Garry Kasparov versus Deep Blue in 1997. The computer won – as Ray Kurzweil predicted. Photograph: Stan Honda/AFP/Getty Images

Computers will be cleverer than humans by 2029, according to Ray Kurzweil, Google’s director of engineering.

The entrepreneur and futurologist has predicted that in 15 years’ time computers will be more intelligent than we are and will be able to understand what we say, learn from experience, make jokes, tell stories and even flirt.

Kurzweil, 66, who is considered by some to be the world’s leading artificial intelligence (AI) visionary, is recognised by technologists for popularising the idea of “the singularity” – the moment in the future when men and machines will supposedly converge. Google hired him at the end of 2012 to work on the company’s next breakthrough: an artificially intelligent search engine that knows us better than we know ourselves.

In an interview in today’s ObserverNew Review, Kurzweil says that the company hasn’t given him a particular set of instructions, apart from helping to bring natural language understanding to Google.

“My project is ultimately to base search on really understanding what the language means,” he said. “When you write an article, you’re not creating an interesting collection of words. You have something to say and Google is devoted to intelligently organising and processing the world’s information.

“The message in your article is information, and the computers are not picking up on that. So we would want them to read everything on the web and every page of every book, then be able to engage in intelligent dialogue with the user to be able to answer their questions.”

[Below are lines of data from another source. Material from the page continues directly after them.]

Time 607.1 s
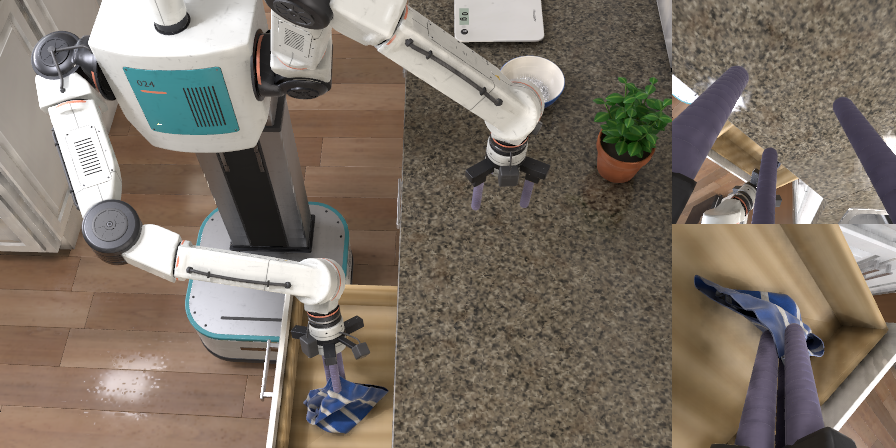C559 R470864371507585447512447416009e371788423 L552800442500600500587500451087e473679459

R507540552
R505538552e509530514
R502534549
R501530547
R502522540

Kurzweil’s prediction comes hot on the tail of revelations that Google is in the throes of assembling the greatest artificial intelligence laboratory on Earth. The company has bought several machine-learning and robotics companies, including Boston Dynamics, the firm that produces lifelike military robots, for an undisclosed sum; and the smart thermostat maker, Nest Labs, for $3.2bn (£1.9bn).

This month it bought the cutting-edge British artificial intelligence startup DeepMind for £242m and hired Geoffrey Hinton, a British computer scientist and the world’s leading expert on neural networks.

Kurzweil is known for inventing devices that have changed the world – the first flatbed scanner, the first computer program that could recognise a typeface, and the first text-to-speech synthesiser. In 1990 he predicted that a computer would defeat a world chess champion by 1998 (in 1997, IBM’s Deep Blue defeated Garry Kasparov), and he predicted the future prominence of the world wide web at a time when it was only an obscure system that was used by a few academics.